High Availability Mode

When creating a Dataproc cluster, you can put the cluster into Hadoop High Availability (HA) mode by specifying the number of master instances in the cluster. The number of masters can only be specified at cluster creation time.

Currently, Dataproc supports two master configurations:

  • 1 master (default, non HA)
  • 3 masters (Hadoop HA)

Comparing default and Hadoop High Availability mode

  • Compute Engine failure: In the rare case of an unexpected Compute Engine failure, Dataproc instances will experience a machine reboot. The default single-master configuration for Dataproc is designed to recover and continue processing new work in such cases, but in-flight jobs will necessarily fail and need to be retried, and HDFS will be inaccessible until the single NameNode fully recovers on reboot.

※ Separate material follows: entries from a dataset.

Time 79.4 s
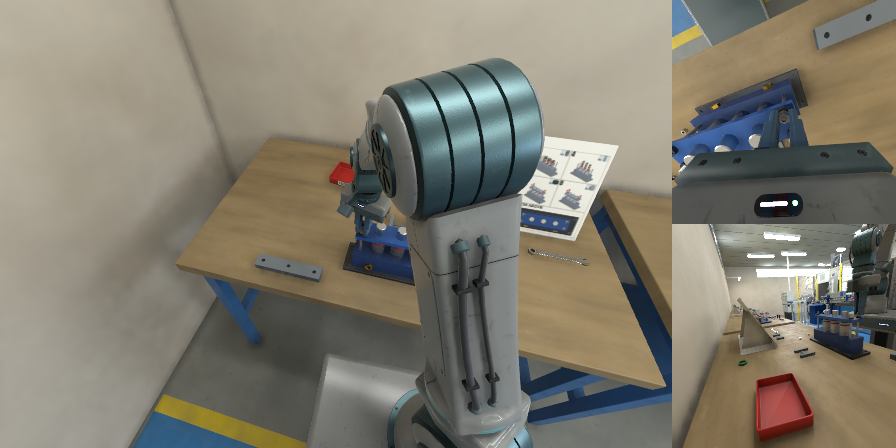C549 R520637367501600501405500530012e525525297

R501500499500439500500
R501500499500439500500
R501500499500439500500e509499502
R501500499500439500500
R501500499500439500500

In HA mode, HDFS High Availability and YARN High Availability are configured to allow uninterrupted YARN and HDFS operations despite any single-node failures/reboots.

  • Job driver termination: The driver/main program of any jobs you run still represents a potential single point of failure if the correctness of your job depends on the driver program running successfully. Jobs submitted through the Dataproc Jobs API are not considered "high availability," and will still be terminated on failure of the master node that runs the corresponding job driver programs. For individual jobs to be resilient against single-node failures using a HA Cloud Dataproc cluster, the job must either 1) run without a synchronous driver program or 2) it must run the driver program itself inside a YARN container and be written to handle driver-program restarts. See Launching Spark on YARN for an example of how restartable driver programs can run inside YARN containers for fault tolerance.

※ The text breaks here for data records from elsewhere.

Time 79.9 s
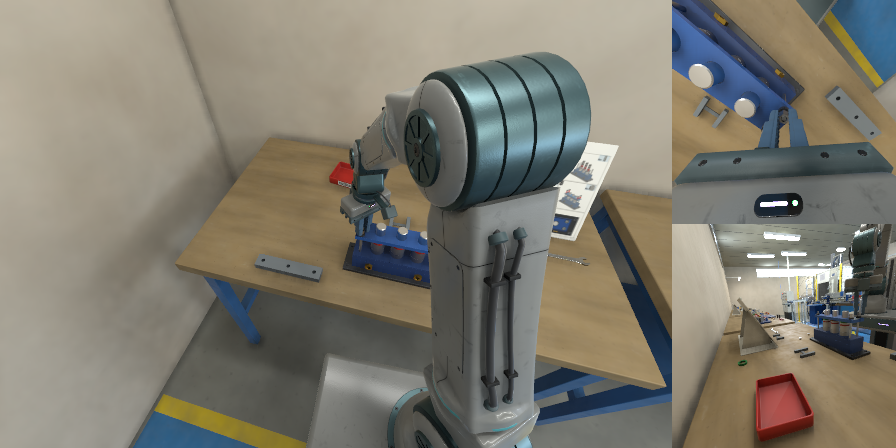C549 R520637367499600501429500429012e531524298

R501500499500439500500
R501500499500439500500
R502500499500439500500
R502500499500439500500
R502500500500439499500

  • Zonal failure: As is the case with all Dataproc clusters, all nodes in a High Availability cluster reside in the same zone. If there is a failure that impacts all nodes in a zone, the failure will not be mitigated.

Instance Names

The default master is named cluster-name-m; HA masters are named cluster-name-m-0, cluster-name-m-1, cluster-name-m-2.

Apache ZooKeeper

In an HA Dataproc cluster, the Zookeeper component is automatically installed on cluster master nodes. All masters participate in a ZooKeeper cluster, which enables automatic failover for other Hadoop services.

HDFS

In a standard Dataproc cluster:

  • cluster-name-m runs:
    • NameNode
    • Secondary NameNode

In a High Availability Dataproc cluster:

  • cluster-name-m-0 and cluster-name-m-1 run:
    • NameNode
    • ZKFailoverController
  • All masters run JournalNode
  • There is no Secondary NameNode

Please see the HDFS High Availability documentation for additional details on components.

YARN

In a standard Dataproc cluster, cluster-name-m runs ResourceManager.

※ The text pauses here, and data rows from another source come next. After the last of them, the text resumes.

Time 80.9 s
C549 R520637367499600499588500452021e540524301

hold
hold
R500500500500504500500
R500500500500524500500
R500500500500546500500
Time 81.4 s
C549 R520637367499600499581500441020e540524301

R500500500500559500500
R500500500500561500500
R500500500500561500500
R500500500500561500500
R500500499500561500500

In a High Availability Dataproc cluster, all masters run ResourceManager.

Please see the YARN High Availability documentation for additional details on components.

Creating a High Availability cluster

gcloud command

To create an HA cluster with gcloud dataproc clusters create, run the following command:
gcloud dataproc clusters create cluster-name \
    --region=region \
    --num-masters=3 \
    ... other args

REST API

To create an HA cluster, use the clusters.create API, setting masterConfig.numInstances to 3.

Console

To create an HA cluster, select High Availability (3 masters, N workers) in the Cluster type section of the Set up cluster panel on the Dataproc Create a cluster page.